Principal research scientist, NVIDIA Research

Overview of NVIDIA Drive Labs

In this talk, I will give an inside look at autonomous vehicle research at NVIDIA. I will start with various topics in perception including high-precision lane detection, surround camera vision, and visibility estimation. I will then move to more advanced topics including safety force field and future prediction. Finally, I will discuss several emerging research topics that need to be addressed for achieving full autonomy.

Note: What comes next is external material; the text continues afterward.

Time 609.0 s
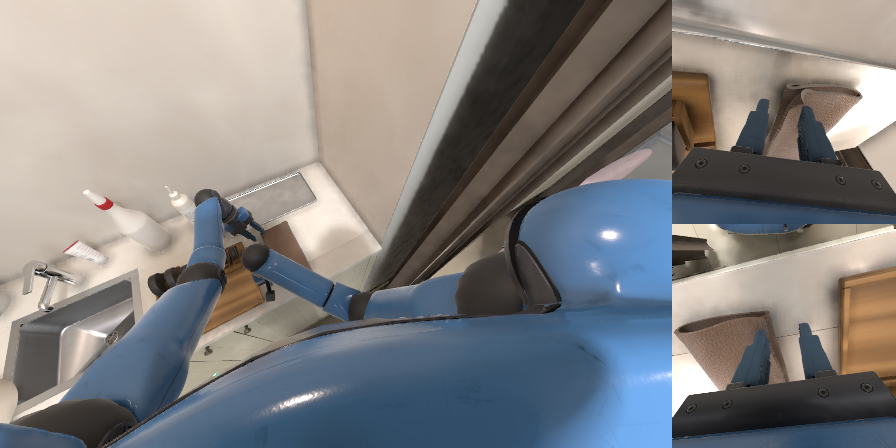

Ming-Yu Liu is a principal research scientist at NVIDIA Research. Before joining NVIDIA in 2016, he was a principal research scientist at Mitsubishi Electric Research Labs (MERL). He earned his Ph.D. from the Department of Electrical and Computer Engineering at the University of Maryland College Park in 2012. He is a recipient of the R&D 100 Award by R&D Magazine for his robotic bin picking system in 2014. His street scen understanding paper and his semantic image synthesis paper were in the best paper finalist in the 2015 Robotics Science and System (RSS) conference and the 2019 Computer Vision and Pattern Recognition (CVPR) conference, respectively. In SIGGRAPH 2019, he won the Best in Show Award and Audience Choice Award in the Real Time Live show for his GauGAN work. His research focus is on generative image modeling. His research goal is to enable machines human-like imagination capability.